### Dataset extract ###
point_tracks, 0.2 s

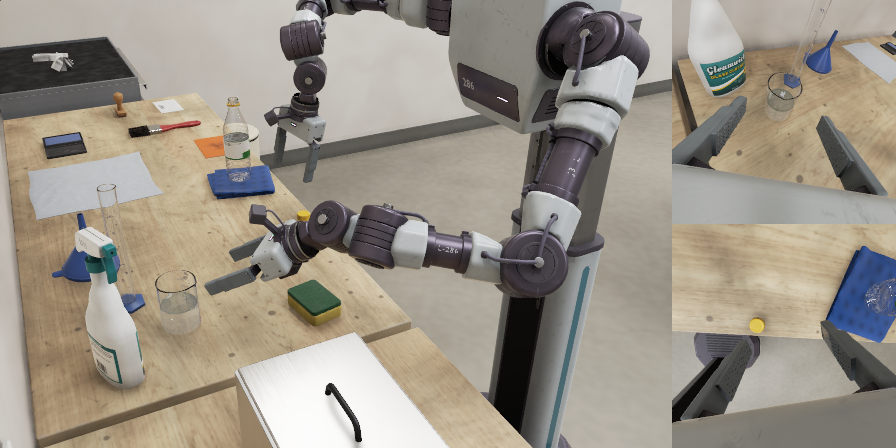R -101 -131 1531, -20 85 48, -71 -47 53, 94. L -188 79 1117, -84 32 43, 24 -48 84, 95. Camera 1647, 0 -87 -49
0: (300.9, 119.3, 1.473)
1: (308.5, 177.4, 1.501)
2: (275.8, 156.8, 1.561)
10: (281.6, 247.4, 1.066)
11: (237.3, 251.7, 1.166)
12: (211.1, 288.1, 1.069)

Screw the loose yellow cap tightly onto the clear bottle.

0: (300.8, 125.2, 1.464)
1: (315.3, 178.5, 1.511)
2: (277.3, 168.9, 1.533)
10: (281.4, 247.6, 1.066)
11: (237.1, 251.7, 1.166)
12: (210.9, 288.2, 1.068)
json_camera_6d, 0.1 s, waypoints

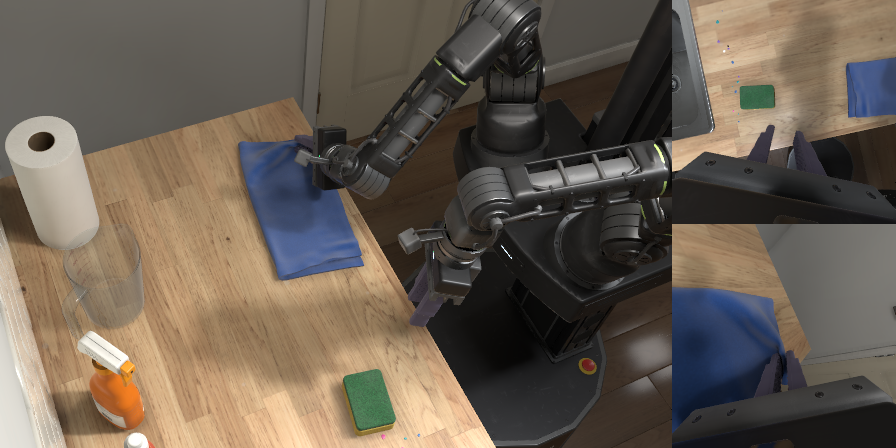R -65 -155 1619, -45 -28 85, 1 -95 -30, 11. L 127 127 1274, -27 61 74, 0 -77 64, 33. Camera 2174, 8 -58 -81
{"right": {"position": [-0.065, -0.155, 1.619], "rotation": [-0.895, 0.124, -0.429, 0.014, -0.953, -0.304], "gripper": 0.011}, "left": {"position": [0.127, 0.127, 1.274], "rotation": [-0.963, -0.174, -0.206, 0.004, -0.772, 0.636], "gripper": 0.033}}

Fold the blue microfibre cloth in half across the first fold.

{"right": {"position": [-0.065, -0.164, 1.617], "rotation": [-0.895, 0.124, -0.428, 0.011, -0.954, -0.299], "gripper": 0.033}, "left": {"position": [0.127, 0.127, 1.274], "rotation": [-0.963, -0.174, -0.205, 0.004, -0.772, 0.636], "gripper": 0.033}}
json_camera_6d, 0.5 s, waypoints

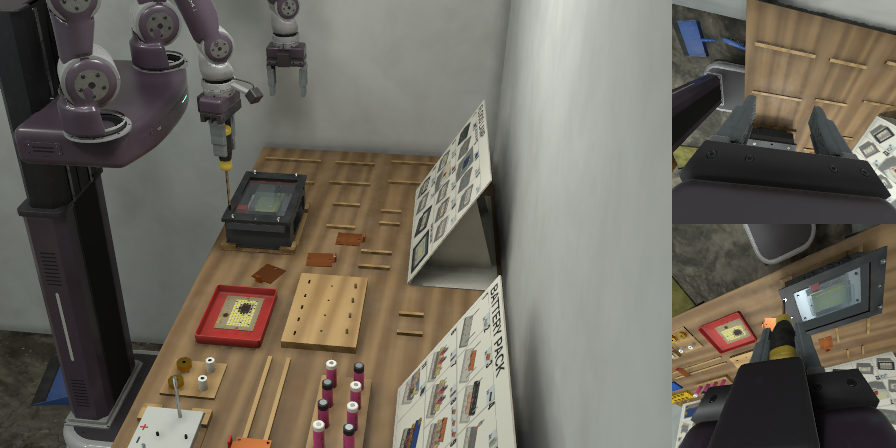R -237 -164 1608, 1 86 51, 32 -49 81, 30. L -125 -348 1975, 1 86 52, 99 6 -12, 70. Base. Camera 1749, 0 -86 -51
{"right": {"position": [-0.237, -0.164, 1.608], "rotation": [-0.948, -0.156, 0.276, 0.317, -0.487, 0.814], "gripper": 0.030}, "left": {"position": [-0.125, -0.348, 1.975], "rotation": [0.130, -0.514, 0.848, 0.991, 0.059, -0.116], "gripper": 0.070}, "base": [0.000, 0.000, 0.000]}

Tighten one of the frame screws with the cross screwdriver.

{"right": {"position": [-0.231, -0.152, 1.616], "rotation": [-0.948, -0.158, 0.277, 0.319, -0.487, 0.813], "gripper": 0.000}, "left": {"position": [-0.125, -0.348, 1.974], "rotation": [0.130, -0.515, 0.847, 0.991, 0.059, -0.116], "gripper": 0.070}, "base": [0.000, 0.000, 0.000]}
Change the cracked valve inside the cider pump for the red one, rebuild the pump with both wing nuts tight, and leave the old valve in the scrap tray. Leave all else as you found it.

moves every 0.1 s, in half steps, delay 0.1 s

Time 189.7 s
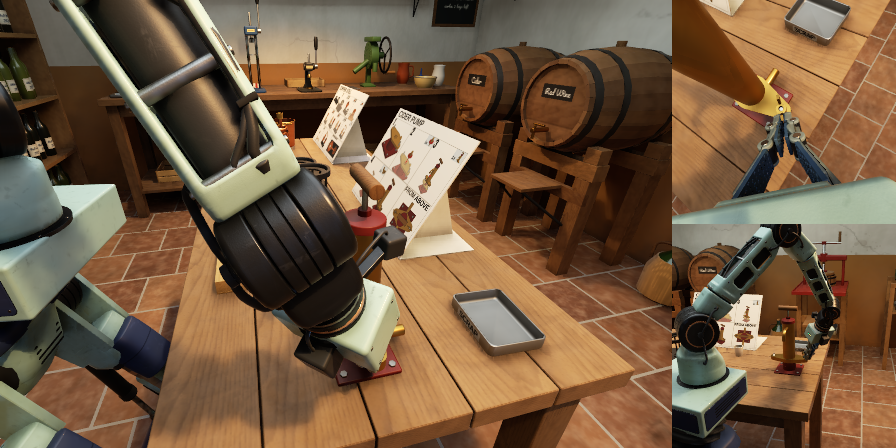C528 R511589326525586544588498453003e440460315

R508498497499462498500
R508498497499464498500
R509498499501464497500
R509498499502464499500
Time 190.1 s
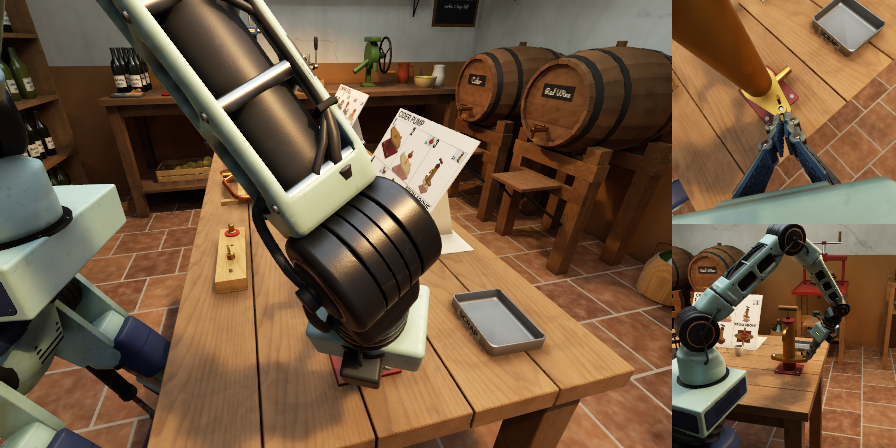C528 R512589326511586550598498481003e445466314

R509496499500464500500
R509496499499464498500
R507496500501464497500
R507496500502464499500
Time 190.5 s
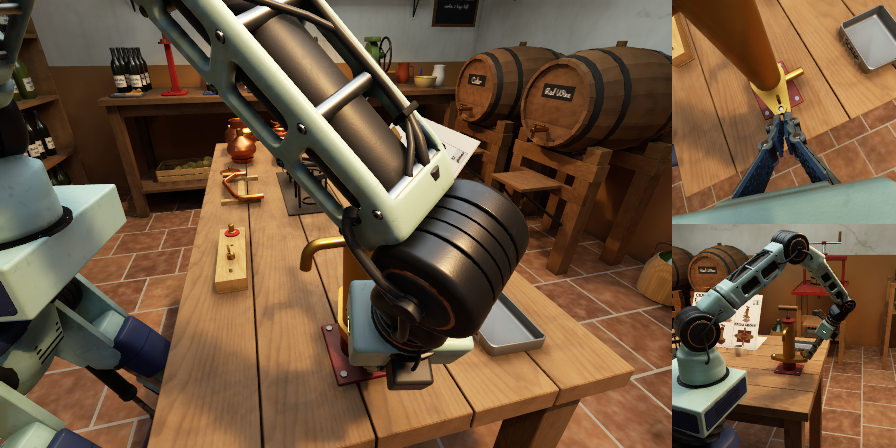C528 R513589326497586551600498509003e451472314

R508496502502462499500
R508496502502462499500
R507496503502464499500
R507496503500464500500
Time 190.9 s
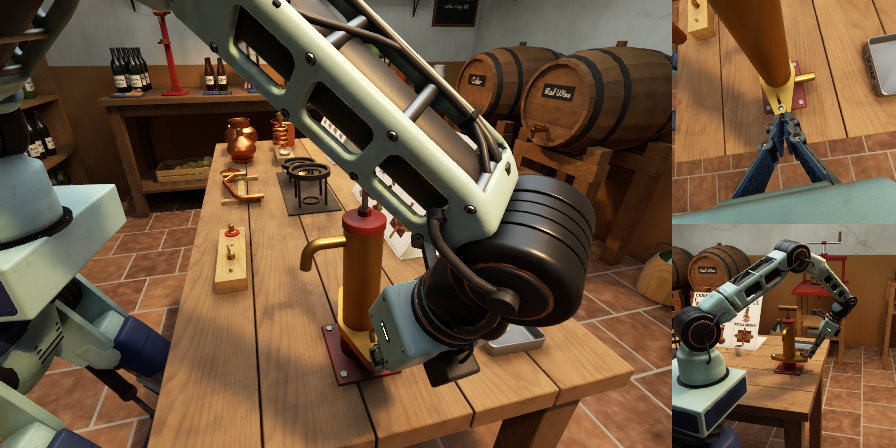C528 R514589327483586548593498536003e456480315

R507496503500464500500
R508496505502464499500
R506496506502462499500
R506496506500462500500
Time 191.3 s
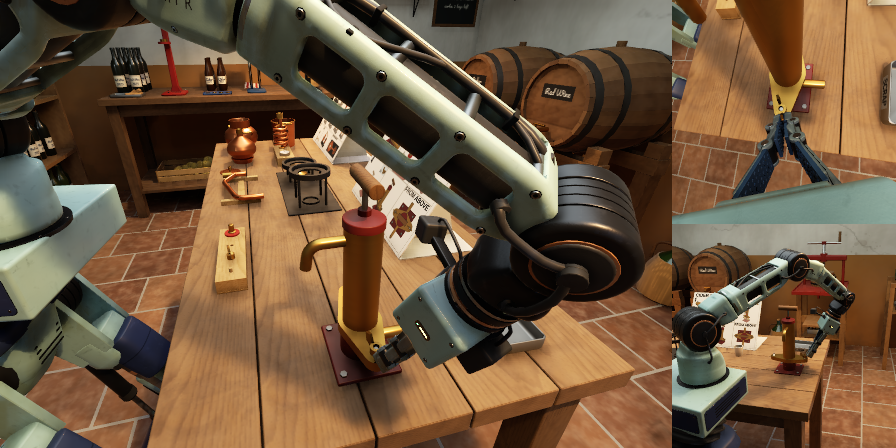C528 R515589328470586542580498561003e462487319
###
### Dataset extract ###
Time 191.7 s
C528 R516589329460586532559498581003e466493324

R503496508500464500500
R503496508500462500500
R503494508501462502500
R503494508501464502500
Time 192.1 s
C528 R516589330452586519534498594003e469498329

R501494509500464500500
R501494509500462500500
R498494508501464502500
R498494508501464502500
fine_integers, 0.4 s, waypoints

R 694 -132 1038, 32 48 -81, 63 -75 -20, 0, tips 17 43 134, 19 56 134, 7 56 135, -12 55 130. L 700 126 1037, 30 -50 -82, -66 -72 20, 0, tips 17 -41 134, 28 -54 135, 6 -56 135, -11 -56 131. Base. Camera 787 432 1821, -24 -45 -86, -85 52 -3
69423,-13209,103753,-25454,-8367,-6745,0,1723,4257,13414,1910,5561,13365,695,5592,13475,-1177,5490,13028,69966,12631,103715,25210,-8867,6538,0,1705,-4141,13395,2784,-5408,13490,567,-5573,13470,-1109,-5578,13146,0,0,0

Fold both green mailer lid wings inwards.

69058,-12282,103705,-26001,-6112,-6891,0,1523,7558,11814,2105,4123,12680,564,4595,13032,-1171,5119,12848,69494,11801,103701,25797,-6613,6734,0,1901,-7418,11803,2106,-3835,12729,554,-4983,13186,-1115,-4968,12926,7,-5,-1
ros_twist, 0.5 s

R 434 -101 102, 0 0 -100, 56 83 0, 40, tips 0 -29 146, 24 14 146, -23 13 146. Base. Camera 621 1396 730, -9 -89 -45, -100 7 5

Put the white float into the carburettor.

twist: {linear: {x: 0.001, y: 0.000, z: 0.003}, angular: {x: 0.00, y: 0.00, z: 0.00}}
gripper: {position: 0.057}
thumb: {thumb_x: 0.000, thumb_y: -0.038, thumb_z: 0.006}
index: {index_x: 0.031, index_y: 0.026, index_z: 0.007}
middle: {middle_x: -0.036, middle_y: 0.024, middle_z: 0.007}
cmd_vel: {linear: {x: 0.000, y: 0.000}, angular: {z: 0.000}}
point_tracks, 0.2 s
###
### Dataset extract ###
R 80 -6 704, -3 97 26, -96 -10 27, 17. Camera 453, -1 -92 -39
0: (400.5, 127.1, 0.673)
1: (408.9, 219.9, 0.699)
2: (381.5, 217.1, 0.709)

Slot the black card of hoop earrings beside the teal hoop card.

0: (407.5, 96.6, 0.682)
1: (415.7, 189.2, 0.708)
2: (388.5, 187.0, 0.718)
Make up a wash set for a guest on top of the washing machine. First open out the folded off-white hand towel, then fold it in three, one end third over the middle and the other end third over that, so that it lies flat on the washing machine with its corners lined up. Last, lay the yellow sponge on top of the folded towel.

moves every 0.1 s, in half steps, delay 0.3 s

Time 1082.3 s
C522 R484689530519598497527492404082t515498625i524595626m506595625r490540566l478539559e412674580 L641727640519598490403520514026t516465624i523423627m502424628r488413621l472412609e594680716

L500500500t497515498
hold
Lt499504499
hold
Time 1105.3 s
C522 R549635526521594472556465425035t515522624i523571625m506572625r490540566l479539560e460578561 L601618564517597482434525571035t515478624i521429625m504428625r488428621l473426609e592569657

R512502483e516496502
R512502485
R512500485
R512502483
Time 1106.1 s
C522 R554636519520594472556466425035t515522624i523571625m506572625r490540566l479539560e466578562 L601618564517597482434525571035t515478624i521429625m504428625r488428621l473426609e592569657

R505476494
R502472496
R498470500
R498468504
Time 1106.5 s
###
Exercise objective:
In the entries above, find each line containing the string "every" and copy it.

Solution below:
moves every 0.1 s, in half steps, delay 0.1 s
moves every 0.1 s, in half steps, delay 0.3 s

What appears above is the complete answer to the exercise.